Design Unter Verwendung eines Querschnittsdesigns führten wir eine Sequenzierung der nächsten Generation mit Schrotflinte an Stuhlproben durch, um die Zusammensetzung und Diversität des Darmmikrobioms bei beiden Patienten mit SARS-CoV-2-PCR-bestätigten Infektionen zu bewerten, die sich im März bei Ventura Clinical Trials zur Behandlung vorgestellt hatten 2020 bis Oktober 2021 und SARS-CoV-2 PCR-negative exponierte Kontrollen.
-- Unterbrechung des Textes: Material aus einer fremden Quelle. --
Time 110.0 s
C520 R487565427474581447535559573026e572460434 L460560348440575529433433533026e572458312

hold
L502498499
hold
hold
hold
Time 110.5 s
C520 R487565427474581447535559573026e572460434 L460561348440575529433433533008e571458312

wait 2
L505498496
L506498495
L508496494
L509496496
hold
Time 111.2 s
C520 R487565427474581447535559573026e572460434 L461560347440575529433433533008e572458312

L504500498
Die Patienten wurden basierend auf den Kriterien des National Institute of Health als asymptomatisch oder mit leichten, mittelschweren oder schweren Symptomen klassifiziert. Exponierte Kontrollen waren Personen mit längerem oder wiederholtem engem Kontakt mit Patienten mit einer SARS-CoV-2-Infektion oder ihren Proben, z. B. Haushaltsmitglieder von Patienten oder medizinisches Personal an vorderster Front. Die Diversität und Zusammensetzung des Mikrobioms wurden zwischen Patienten und exponierten Kontrollen auf allen taxonomischen Ebenen verglichen.
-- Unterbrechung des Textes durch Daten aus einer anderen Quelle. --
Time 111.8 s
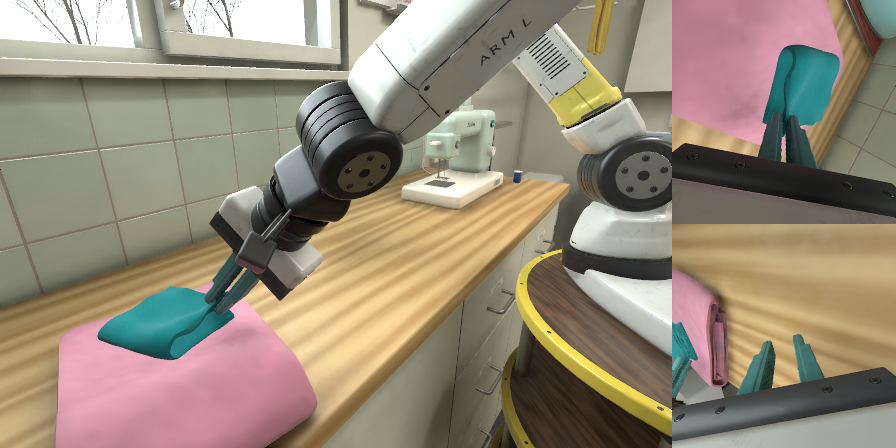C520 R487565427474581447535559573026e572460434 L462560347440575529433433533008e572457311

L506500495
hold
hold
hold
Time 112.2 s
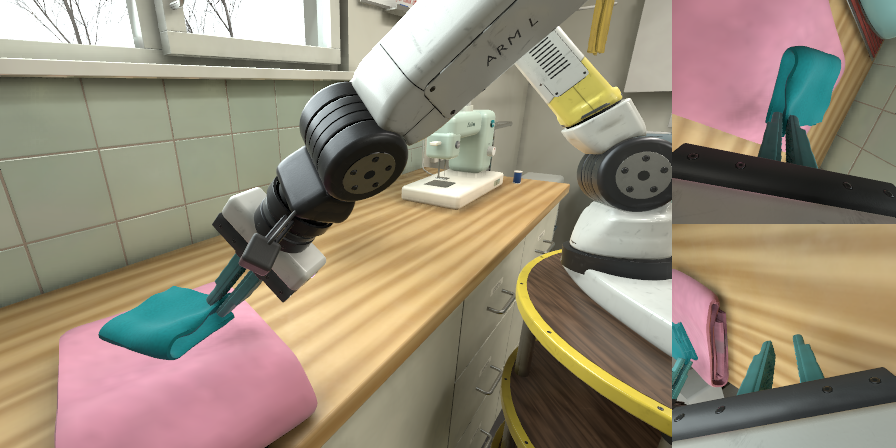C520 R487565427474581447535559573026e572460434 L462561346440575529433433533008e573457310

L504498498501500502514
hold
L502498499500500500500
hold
Ergebnisse Verglichen mit Kontrollen (n=20) hatten schwer symptomatische SARS-CoV-2-infizierte Patienten (n=28) eine signifikant geringere Bakterienvielfalt (Shannon-Index, p=0,0499; Simpson-Index, p=0,0581) und insgesamt positive Patienten hatten geringere relative Häufigkeiten von Bifidobacterium (p < 0,0001), Faecalibacterium (p = 0,0077) und Roseburium (p = 0,0327), während sie erhöhte Bacteroides (p = 0,0075) aufwiesen. Interessanterweise gab es einen umgekehrten Zusammenhang zwischen der Schwere der Erkrankung und der Häufigkeit derselben Bakterien.
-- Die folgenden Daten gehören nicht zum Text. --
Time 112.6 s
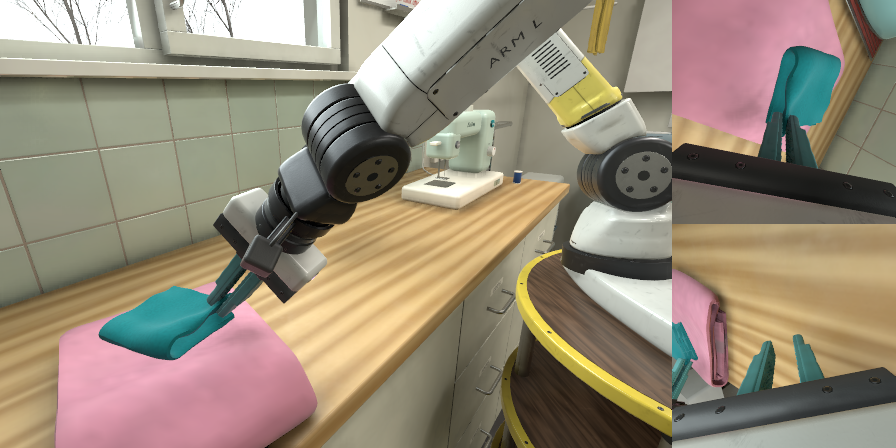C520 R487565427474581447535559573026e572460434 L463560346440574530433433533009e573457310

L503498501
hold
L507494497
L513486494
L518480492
Schlussfolgerung Wir gehen davon aus, dass eine geringe Bakterienvielfalt und die Verarmung von Bifidobacterium-Gattungen entweder vor oder nach der Infektion zu einer reduzierten Proimmunfunktion führten, wodurch eine SARS-CoV-2-Infektion symptomatisch werden konnte. Dieses besondere Dysbiosemuster kann ein Anfälligkeitsmarker für die symptomatische Schwere einer SARS-CoV-2-Infektion sein und kann für eine Intervention vor der Infektion, während der Infektion oder nach der Infektion zugänglich sein.
Studienregistrierungsnummer NCT04031469 (PCR−) und 04359836 (PCR+).